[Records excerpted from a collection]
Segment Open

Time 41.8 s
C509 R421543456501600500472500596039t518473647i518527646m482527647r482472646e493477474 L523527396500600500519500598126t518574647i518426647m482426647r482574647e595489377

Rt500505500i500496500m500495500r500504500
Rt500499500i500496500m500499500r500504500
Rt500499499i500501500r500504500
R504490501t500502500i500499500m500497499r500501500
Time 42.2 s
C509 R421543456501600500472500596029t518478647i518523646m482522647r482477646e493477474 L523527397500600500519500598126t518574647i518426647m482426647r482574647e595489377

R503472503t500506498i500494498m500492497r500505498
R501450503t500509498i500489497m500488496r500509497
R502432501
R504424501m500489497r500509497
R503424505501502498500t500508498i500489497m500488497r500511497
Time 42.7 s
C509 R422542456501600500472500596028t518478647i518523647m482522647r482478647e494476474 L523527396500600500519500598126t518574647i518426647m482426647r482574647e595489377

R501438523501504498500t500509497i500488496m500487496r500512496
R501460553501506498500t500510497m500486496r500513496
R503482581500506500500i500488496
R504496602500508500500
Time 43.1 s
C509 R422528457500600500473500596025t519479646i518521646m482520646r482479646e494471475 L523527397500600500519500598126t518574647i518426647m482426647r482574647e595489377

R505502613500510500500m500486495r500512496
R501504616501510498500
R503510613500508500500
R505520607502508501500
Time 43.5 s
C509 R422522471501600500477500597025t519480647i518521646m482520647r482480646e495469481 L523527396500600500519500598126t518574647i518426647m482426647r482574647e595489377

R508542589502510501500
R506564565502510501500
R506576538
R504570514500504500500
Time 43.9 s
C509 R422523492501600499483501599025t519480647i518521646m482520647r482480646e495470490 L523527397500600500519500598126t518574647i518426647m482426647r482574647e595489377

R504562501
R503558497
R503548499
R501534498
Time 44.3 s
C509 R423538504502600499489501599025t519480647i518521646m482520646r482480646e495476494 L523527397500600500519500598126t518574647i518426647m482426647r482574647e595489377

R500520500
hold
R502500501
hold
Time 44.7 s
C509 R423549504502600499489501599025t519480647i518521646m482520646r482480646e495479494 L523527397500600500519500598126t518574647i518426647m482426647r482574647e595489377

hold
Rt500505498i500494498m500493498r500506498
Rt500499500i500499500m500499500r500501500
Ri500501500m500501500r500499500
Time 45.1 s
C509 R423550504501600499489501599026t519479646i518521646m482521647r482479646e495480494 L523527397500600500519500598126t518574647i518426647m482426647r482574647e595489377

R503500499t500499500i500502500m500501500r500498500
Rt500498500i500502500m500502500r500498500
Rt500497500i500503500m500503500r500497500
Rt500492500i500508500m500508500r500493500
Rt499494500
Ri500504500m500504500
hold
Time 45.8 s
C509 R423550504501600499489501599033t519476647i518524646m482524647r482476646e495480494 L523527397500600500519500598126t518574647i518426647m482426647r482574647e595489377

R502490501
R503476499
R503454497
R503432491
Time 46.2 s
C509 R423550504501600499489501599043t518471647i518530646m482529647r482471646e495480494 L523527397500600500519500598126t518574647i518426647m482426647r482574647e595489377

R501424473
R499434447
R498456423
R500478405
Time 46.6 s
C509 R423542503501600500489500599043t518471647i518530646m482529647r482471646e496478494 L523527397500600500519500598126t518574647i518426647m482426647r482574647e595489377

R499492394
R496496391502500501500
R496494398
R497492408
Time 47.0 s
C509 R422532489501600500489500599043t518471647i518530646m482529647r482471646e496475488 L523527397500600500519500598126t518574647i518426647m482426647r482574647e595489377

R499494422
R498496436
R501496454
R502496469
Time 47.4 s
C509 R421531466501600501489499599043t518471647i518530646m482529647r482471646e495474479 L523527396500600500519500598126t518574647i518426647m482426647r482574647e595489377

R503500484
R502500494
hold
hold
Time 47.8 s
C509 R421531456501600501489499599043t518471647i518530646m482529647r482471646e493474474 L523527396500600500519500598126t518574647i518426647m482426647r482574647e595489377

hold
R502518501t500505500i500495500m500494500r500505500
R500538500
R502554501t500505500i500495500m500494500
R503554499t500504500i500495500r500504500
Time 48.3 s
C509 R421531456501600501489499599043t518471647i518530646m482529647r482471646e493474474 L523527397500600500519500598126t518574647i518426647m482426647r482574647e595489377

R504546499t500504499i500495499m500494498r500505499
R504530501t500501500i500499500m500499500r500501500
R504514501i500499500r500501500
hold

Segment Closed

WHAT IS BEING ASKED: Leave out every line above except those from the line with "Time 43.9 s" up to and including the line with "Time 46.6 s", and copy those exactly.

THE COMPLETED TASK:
Time 43.9 s
C509 R422523492501600499483501599025t519480647i518521646m482520647r482480646e495470490 L523527397500600500519500598126t518574647i518426647m482426647r482574647e595489377

R504562501
R503558497
R503548499
R501534498
Time 44.3 s
C509 R423538504502600499489501599025t519480647i518521646m482520646r482480646e495476494 L523527397500600500519500598126t518574647i518426647m482426647r482574647e595489377

R500520500
hold
R502500501
hold
Time 44.7 s
C509 R423549504502600499489501599025t519480647i518521646m482520646r482480646e495479494 L523527397500600500519500598126t518574647i518426647m482426647r482574647e595489377

hold
Rt500505498i500494498m500493498r500506498
Rt500499500i500499500m500499500r500501500
Ri500501500m500501500r500499500
Time 45.1 s
C509 R423550504501600499489501599026t519479646i518521646m482521647r482479646e495480494 L523527397500600500519500598126t518574647i518426647m482426647r482574647e595489377

R503500499t500499500i500502500m500501500r500498500
Rt500498500i500502500m500502500r500498500
Rt500497500i500503500m500503500r500497500
Rt500492500i500508500m500508500r500493500
Rt499494500
Ri500504500m500504500
hold
Time 45.8 s
C509 R423550504501600499489501599033t519476647i518524646m482524647r482476646e495480494 L523527397500600500519500598126t518574647i518426647m482426647r482574647e595489377

R502490501
R503476499
R503454497
R503432491
Time 46.2 s
C509 R423550504501600499489501599043t518471647i518530646m482529647r482471646e495480494 L523527397500600500519500598126t518574647i518426647m482426647r482574647e595489377

R501424473
R499434447
R498456423
R500478405
Time 46.6 s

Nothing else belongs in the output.